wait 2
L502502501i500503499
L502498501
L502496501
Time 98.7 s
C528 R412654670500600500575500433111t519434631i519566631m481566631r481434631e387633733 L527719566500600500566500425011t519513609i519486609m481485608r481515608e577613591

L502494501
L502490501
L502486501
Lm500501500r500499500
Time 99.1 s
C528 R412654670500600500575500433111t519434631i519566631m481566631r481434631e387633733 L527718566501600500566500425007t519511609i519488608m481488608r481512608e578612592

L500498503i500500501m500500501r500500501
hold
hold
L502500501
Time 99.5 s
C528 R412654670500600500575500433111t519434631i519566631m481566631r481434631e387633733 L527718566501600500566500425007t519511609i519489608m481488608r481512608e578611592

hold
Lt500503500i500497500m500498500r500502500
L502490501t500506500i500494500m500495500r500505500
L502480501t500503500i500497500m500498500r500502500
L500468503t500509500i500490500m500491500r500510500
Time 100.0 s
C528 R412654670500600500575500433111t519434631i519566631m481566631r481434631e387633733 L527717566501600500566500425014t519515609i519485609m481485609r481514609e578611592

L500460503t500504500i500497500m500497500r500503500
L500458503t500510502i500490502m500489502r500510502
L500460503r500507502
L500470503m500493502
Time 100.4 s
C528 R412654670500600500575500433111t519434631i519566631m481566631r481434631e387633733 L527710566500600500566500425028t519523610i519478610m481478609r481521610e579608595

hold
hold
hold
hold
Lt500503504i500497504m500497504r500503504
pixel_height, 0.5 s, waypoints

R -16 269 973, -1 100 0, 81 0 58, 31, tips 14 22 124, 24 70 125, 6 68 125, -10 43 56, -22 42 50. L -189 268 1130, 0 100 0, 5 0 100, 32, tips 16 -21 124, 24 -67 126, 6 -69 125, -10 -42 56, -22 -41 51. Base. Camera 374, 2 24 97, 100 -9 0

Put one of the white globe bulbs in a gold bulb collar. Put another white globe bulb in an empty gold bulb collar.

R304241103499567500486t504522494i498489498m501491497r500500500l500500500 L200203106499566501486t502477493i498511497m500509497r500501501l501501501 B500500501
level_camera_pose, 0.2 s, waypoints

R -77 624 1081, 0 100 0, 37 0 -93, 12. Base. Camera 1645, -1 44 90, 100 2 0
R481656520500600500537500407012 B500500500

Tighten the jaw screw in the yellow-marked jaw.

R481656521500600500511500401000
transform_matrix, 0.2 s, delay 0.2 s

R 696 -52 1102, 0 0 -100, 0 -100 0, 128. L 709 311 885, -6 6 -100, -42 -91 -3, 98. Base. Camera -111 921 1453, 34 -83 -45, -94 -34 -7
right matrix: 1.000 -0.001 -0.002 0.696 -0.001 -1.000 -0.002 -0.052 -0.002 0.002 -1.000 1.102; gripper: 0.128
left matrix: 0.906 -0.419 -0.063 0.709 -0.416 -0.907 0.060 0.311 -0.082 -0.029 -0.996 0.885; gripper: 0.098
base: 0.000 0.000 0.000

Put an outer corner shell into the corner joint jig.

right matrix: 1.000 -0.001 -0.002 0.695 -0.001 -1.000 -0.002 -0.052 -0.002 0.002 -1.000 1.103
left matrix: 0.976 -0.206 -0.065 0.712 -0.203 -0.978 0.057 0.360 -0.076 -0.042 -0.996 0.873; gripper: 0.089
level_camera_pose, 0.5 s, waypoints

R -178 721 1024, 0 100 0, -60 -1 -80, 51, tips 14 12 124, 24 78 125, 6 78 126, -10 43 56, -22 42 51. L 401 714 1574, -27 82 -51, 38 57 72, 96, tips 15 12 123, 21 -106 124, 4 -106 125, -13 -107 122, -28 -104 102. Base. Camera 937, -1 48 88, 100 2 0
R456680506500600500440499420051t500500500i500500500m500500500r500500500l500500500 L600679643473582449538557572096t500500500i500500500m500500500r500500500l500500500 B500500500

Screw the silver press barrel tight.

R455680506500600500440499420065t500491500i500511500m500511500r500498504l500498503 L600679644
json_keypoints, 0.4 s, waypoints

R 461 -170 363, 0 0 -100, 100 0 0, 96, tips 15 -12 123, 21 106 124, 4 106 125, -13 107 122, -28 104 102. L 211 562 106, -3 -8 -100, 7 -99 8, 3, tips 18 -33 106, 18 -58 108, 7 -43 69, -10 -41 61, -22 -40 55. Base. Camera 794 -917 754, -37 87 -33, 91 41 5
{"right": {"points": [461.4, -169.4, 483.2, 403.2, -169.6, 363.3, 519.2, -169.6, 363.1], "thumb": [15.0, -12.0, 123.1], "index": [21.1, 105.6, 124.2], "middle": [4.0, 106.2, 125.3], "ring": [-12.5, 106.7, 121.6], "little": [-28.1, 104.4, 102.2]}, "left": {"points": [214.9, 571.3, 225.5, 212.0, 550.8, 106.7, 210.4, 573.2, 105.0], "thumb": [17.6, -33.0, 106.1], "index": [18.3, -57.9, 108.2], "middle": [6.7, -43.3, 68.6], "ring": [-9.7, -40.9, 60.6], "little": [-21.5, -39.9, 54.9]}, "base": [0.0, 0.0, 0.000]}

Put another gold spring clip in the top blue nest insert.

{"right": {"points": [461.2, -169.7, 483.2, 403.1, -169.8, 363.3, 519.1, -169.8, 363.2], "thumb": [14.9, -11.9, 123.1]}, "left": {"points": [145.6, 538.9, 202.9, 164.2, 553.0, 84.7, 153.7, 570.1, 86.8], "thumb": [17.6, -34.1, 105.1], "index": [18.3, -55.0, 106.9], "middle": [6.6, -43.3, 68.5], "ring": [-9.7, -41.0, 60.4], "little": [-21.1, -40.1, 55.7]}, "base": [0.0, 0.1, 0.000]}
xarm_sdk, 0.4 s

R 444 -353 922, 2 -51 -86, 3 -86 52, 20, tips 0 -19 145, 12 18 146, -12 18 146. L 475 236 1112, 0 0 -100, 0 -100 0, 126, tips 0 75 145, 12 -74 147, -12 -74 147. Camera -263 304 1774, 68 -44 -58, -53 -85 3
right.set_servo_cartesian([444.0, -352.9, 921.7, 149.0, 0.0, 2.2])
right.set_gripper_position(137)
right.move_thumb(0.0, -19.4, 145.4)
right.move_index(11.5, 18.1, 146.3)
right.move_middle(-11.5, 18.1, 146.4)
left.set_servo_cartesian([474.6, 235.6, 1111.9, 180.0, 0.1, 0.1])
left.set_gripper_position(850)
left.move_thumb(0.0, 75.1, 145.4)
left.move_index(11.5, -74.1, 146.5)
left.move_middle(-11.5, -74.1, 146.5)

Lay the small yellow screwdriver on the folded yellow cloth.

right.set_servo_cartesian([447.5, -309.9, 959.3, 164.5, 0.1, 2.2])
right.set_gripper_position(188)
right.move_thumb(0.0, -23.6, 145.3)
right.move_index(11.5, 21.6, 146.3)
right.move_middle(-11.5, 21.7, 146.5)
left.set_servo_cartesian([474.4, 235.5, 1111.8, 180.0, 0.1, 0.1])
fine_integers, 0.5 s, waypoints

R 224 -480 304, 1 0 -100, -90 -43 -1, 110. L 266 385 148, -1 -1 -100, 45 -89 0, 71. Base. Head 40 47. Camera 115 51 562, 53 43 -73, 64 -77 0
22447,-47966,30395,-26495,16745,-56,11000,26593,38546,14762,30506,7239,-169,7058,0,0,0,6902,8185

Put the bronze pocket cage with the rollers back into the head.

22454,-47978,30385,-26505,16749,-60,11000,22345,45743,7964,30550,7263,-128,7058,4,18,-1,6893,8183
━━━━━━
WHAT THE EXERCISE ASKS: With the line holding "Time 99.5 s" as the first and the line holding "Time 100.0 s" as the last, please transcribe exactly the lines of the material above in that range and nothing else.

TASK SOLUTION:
Time 99.5 s
C528 R412654670500600500575500433111t519434631i519566631m481566631r481434631e387633733 L527718566501600500566500425007t519511609i519489608m481488608r481512608e578611592

hold
Lt500503500i500497500m500498500r500502500
L502490501t500506500i500494500m500495500r500505500
L502480501t500503500i500497500m500498500r500502500
L500468503t500509500i500490500m500491500r500510500
Time 100.0 s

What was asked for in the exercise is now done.